Scott Hatfield, OM says
At the risk of bragging, I think I provide some really powerful context from Dobzhansky’s own words, here.
Anton Mates says
Scott: Yes, that is a very clear exposition of the issue.
John Scanlon, FCD says
Since somebody actually mentioned Michurin, consider ‘The Situation in Biological Science’ (Proceedings of the Lenin Academy of Agricultural Sciences of the USSR, Session July 31st – August 7th, 1948, Verbatim Report, Moscow, Foreign Languages, 1949), which I picked up in a Sydney second-hand bookshop about 15 years ago. Fascinating read.

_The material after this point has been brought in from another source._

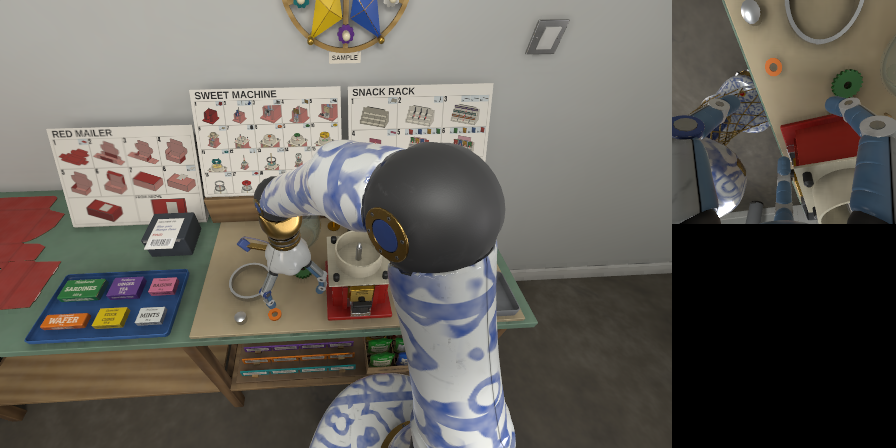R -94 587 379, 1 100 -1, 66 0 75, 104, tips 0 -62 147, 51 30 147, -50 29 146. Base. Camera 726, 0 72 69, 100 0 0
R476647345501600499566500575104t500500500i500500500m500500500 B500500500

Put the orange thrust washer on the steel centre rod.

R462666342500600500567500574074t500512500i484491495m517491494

One or two live and unrepentent ‘Morganists’ get to speak, but are slowly roasted for a week with an audience of 700, in speeches by 30 or more ‘Michurinists’ echoing the President’s (Trofim D. Lysenko’s) sentiments in as many of his exact terms as possible.
Many of the speakers have brought samples of improved crops, and the summer meeting must have somewhat resembled a harvest festival or agricultural show; I think it could possibly be adapted as an opera (much shorter than the book, because you’d have the chorus singing unison and harmony rather than going one after the other).
Vavilov, dead for several years, is not mentioned anywhere in the Verbatim Report. He might be playing the role of Trotsky in this microcosm of Stalinist Biology. Marx-Engels-Lenin-Stalin :: Darwin-Timiryazev-Michurin-Lysenko; nobody labours the parallels explicitly, but many of the rhetorical flourishes are interchangeable.
The questions of the day – or rather, of 20 years before when the feud began in Russia – are the existence of ‘genes’ (Michurinists deny it absolutely) and the inheritance of acquired characters (which they passionately promote). Moreover, genetics is purely academic, and not geared to immediate full-steam-ahead production.
Note that the Michurinists (Lysenko and his suckups) claim Darwin (the CD who did not exclude the possibility of inherritance-of-acquired-characters) as the founder of their tradition, and also (logically independent) indulge in presenting their principles and methods (up to and including the cult of personality) as the biological instantiation of Soviet Marxism. What if anything follows from this?
Graculus says
Let’s just be clear on one thing, what Karl Marx actually wrote and what later can to be called Marxism were not the same thing. Marx himself declared that he was not a “Marxist”. Soviet-style communism abandoned Marx. So demonstrating that Marx accepted Darwin’s Theory doesn’t mean jack+shit about whether a “Marxist” government does.
Darwin did not so much influence Marx as provide a “data point” in Marx’s philosophy, it demonstrated historical materialism in nature as well as human affairs. Marx was much more heavily influenced by Adam Smith than by Darwin.
More salient is that both Marx and Darwin were inimical to Soviet-style communism, and both were rejected, although their names were retained for the cachet value.
George Cauldron says
Boy, do I get really tired of the Christian/Creationist/Anti-Darwin argument that Darwin/atheists/evolutionary biology, etc., etc., is/are wrong and evil because Hitler or Stalin or some other criminal supposedly subscribed to it. By this logic I could claim that Christianity leads to evil because Ted Bundy was a Christian.
No, don’t you see, Ted Bundy couldn’t have been a Christian because no Christian would have done the things he did. Problem solved.
But somehow ‘Darwinists’ are still all Nazis and Stalinists.